If a half-billion people start using a Linux distro instead of Windows, you could make an argument that this is a positive development. Of course, any government project by its nature is suspect, so you could argue the other side.
29 • buntu unity (by linglong $ prosper on 2022-09-05 22:33:30 GMT from Canada)
The buntu unity dev is young in the tech world - he's 10?...12?...13?...14? - already you can't even pin down his proper age. He's probly already had plastic surgery, and dated one or two of the Kardashians. :) (But the Unity distro does look good.)
30 • buntu unity dev (by Titus_Groan on 2022-09-05 22:53:41 GMT from New Zealand)

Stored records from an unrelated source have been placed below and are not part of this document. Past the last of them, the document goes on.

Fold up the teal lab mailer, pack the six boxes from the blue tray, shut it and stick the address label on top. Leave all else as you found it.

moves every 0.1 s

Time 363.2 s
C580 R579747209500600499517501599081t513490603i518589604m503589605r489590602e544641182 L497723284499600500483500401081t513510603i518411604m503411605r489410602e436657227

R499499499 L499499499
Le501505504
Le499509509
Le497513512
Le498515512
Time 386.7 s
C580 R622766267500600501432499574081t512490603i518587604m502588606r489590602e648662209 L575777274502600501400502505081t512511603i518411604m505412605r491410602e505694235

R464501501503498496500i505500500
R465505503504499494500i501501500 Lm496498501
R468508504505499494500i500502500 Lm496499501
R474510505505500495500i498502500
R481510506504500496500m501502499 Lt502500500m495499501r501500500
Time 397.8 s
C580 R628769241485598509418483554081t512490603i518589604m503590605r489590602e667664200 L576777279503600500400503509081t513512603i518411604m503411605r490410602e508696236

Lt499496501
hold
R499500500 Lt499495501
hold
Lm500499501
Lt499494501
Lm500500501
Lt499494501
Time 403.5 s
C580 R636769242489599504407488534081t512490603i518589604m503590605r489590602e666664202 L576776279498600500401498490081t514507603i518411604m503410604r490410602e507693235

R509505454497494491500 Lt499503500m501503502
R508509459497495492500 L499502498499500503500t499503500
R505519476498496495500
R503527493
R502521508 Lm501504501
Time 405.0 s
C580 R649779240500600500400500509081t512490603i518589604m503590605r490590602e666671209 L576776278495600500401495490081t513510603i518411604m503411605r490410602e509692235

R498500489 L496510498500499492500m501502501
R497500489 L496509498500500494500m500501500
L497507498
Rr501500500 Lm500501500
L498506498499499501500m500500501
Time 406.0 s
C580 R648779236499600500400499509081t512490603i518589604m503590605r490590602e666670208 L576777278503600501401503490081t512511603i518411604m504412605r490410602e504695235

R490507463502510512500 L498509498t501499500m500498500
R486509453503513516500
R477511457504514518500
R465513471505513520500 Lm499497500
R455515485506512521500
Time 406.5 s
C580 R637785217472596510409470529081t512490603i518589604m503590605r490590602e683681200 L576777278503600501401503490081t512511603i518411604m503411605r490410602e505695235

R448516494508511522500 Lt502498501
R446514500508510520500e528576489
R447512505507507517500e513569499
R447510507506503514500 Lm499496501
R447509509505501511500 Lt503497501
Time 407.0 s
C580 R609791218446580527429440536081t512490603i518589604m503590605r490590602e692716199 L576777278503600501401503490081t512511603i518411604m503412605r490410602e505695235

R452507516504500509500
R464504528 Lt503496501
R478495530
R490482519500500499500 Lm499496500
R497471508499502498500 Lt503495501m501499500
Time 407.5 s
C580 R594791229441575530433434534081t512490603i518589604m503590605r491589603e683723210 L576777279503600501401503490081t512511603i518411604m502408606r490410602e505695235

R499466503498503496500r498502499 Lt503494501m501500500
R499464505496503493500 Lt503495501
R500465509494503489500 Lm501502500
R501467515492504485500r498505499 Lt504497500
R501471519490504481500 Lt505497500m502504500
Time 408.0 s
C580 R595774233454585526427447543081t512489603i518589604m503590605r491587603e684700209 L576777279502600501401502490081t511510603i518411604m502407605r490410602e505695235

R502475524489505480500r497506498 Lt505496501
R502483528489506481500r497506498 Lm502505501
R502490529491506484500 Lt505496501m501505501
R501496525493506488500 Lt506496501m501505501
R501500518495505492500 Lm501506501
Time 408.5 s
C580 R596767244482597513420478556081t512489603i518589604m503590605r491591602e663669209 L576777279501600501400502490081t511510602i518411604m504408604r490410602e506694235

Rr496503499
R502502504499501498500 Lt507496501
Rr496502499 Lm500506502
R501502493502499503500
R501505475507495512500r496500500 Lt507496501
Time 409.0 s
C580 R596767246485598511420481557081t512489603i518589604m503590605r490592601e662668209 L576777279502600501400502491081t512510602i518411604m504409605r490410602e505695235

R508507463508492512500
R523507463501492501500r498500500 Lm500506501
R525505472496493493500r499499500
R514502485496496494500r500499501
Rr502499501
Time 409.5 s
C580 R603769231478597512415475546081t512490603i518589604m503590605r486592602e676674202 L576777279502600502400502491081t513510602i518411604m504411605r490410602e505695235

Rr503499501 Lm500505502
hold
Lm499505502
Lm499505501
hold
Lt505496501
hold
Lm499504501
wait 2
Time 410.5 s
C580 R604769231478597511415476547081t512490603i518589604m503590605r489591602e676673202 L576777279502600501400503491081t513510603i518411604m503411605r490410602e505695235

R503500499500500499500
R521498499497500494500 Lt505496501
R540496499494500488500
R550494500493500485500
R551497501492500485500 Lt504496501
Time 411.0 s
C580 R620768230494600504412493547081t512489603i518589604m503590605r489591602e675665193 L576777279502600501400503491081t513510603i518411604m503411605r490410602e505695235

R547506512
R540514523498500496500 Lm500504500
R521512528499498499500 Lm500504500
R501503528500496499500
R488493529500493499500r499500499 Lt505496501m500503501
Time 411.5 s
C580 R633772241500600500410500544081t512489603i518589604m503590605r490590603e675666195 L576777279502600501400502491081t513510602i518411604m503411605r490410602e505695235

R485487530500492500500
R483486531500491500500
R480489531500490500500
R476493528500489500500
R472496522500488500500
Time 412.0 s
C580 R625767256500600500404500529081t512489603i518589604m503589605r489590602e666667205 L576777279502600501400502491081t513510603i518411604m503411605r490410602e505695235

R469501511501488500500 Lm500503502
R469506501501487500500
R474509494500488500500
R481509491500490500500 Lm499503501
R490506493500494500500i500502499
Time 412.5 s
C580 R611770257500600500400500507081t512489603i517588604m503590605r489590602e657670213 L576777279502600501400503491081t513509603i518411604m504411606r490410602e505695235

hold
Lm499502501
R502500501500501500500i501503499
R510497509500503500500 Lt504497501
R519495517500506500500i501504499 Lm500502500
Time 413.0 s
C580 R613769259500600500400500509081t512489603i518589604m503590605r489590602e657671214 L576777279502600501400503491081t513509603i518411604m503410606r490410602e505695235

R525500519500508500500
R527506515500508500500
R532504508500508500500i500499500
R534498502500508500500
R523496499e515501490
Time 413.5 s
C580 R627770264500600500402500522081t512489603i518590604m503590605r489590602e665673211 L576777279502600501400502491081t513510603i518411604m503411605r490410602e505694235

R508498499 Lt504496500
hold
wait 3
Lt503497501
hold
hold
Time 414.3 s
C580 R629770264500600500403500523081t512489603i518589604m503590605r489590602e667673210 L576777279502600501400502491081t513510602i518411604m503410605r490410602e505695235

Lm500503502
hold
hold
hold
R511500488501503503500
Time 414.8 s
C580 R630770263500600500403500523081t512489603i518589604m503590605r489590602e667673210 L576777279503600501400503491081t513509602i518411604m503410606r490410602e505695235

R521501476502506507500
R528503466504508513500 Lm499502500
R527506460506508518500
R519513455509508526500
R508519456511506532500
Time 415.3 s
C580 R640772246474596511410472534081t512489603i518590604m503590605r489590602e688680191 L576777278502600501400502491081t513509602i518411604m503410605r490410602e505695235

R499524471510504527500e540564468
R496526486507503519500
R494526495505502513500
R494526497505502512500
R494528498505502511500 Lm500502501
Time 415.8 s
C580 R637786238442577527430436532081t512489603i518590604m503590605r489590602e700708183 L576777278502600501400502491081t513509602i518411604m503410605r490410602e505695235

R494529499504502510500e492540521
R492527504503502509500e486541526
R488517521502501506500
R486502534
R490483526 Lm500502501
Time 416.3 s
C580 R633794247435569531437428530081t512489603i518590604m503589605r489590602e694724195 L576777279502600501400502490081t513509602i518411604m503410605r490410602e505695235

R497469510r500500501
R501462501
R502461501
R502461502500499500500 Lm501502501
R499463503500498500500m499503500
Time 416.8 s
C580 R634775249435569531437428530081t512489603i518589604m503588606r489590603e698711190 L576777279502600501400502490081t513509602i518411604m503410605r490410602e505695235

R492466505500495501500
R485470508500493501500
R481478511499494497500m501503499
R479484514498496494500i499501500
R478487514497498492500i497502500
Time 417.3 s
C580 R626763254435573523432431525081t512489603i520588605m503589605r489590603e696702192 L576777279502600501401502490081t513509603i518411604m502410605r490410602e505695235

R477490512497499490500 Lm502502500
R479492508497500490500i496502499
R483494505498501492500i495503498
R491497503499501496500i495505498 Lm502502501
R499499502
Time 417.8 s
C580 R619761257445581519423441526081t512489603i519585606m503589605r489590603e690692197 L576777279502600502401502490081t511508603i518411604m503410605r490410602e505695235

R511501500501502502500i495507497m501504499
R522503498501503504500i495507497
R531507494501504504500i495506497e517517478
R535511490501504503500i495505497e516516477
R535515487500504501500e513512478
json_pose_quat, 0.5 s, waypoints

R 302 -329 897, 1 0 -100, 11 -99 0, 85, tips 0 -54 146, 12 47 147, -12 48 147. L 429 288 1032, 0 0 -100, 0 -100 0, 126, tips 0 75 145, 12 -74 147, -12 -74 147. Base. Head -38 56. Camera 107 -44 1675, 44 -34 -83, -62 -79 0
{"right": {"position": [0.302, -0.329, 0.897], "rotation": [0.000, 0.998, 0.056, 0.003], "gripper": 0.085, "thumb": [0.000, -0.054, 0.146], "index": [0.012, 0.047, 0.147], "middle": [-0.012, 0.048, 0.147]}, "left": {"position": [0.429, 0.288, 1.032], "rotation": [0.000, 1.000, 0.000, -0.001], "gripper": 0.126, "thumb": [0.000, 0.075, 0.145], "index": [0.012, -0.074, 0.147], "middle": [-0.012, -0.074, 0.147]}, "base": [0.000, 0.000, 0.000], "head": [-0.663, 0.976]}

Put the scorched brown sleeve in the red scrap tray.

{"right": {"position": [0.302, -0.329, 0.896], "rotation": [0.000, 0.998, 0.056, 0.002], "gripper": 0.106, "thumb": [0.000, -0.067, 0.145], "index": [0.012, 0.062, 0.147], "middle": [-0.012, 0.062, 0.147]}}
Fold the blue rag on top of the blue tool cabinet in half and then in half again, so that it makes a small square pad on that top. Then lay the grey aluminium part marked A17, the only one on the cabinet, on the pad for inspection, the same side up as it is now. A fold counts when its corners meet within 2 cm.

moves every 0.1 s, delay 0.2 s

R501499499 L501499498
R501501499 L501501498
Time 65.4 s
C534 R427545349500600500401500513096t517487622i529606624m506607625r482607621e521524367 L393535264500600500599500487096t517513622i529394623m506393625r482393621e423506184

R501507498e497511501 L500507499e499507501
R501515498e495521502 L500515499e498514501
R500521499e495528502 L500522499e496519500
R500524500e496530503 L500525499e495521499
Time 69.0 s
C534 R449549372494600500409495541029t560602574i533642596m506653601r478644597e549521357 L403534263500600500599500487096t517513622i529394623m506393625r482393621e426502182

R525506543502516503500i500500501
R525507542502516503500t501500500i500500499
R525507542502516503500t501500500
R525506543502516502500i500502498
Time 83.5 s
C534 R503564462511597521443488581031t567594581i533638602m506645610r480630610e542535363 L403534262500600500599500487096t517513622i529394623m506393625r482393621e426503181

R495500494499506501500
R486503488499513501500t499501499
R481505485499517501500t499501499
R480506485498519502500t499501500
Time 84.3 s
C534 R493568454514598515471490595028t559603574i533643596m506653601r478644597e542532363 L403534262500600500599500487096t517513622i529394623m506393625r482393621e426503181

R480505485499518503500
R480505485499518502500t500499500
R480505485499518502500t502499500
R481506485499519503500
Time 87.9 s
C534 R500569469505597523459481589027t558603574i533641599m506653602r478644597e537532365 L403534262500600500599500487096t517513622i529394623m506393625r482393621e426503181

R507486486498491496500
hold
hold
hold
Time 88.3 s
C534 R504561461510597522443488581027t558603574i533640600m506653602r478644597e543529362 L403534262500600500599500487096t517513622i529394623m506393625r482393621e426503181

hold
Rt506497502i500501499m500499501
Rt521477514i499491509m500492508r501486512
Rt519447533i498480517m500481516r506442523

@29, "already you can't even pin down his proper age"
maybe read comment @8
looks like Rudra has a great future ahead in software development
31 • Deepin desktop @25 (by Dr Hu on 2022-09-05 23:12:56 GMT from Philippines)
"As of 'good-looking' Deepin, if I take a look at the first screenshot in the review above, there's nothing good to see on that panel and start menu ..." As I said earlier, it is unfortunate that the reviewer decided against fashion look and effects. It misses the transparencies and floating dock and menu effects. (Screenshots are available online by googling.) My DDE doesn't look anything like Jesse's screenshots. As shown, deepin looks like a stock KDE or Cinnamon, which will probably be better choices in that case. Maybe the icons are prettier, but that's it. The menu is versatile. It can be a category-based menu in the corner, or a full-screen dashboard like Gnome's or scrollable full-screen series of category panels.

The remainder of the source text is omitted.